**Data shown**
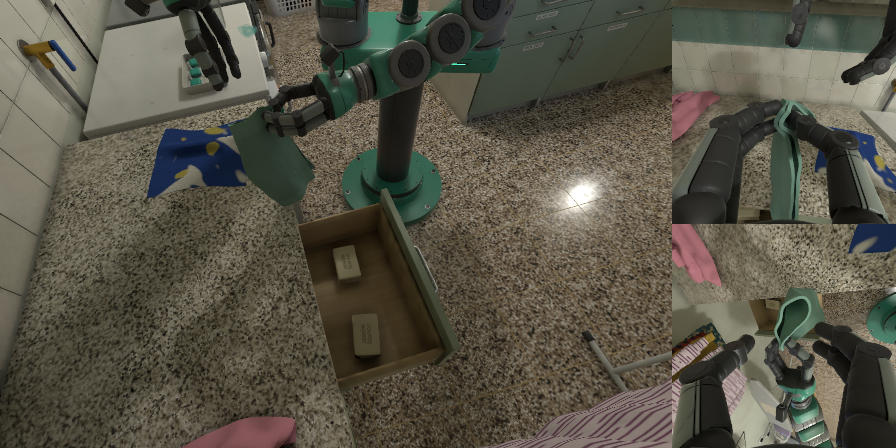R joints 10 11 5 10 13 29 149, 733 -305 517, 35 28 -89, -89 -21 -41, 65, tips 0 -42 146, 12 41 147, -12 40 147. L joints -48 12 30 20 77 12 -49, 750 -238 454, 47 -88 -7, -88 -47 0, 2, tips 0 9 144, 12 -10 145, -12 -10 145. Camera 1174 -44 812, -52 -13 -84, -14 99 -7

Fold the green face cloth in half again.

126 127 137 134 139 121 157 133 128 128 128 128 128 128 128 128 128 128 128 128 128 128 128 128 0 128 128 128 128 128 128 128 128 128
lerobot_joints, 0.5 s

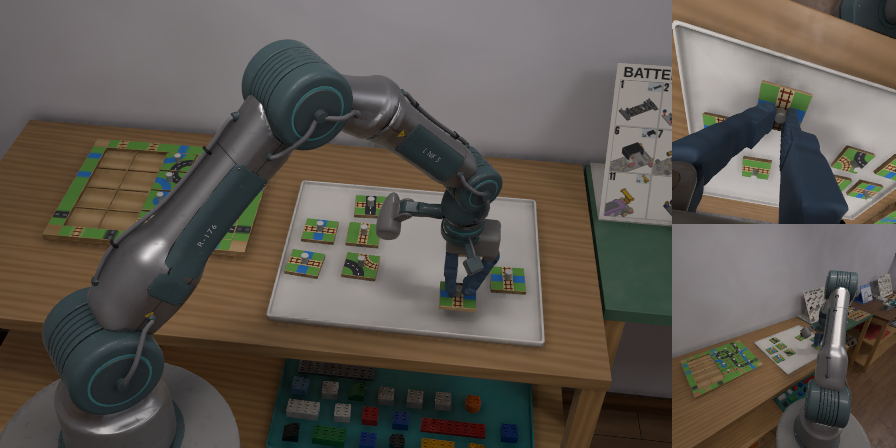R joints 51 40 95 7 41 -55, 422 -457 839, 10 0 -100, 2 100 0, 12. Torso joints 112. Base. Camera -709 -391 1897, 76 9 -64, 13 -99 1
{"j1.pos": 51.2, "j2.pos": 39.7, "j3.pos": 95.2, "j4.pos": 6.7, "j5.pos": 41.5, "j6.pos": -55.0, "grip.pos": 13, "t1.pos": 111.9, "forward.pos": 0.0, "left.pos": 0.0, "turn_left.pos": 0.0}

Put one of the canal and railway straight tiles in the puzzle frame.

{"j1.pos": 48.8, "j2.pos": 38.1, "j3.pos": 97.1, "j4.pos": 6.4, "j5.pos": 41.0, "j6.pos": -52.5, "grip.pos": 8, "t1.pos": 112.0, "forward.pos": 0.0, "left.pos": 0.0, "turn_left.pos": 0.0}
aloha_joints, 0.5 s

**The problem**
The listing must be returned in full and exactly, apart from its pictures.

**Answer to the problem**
R joints 10 11 5 10 13 29 149, 733 -305 517, 35 28 -89, -89 -21 -41, 65, tips 0 -42 146, 12 41 147, -12 40 147. L joints -48 12 30 20 77 12 -49, 750 -238 454, 47 -88 -7, -88 -47 0, 2, tips 0 9 144, 12 -10 145, -12 -10 145. Camera 1174 -44 812, -52 -13 -84, -14 99 -7

Fold the green face cloth in half again.

126 127 137 134 139 121 157 133 128 128 128 128 128 128 128 128 128 128 128 128 128 128 128 128 0 128 128 128 128 128 128 128 128 128
lerobot_joints, 0.5 s

R joints 51 40 95 7 41 -55, 422 -457 839, 10 0 -100, 2 100 0, 12. Torso joints 112. Base. Camera -709 -391 1897, 76 9 -64, 13 -99 1
{"j1.pos": 51.2, "j2.pos": 39.7, "j3.pos": 95.2, "j4.pos": 6.7, "j5.pos": 41.5, "j6.pos": -55.0, "grip.pos": 13, "t1.pos": 111.9, "forward.pos": 0.0, "left.pos": 0.0, "turn_left.pos": 0.0}

Put one of the canal and railway straight tiles in the puzzle frame.

{"j1.pos": 48.8, "j2.pos": 38.1, "j3.pos": 97.1, "j4.pos": 6.4, "j5.pos": 41.0, "j6.pos": -52.5, "grip.pos": 8, "t1.pos": 112.0, "forward.pos": 0.0, "left.pos": 0.0, "turn_left.pos": 0.0}
aloha_joints, 0.5 s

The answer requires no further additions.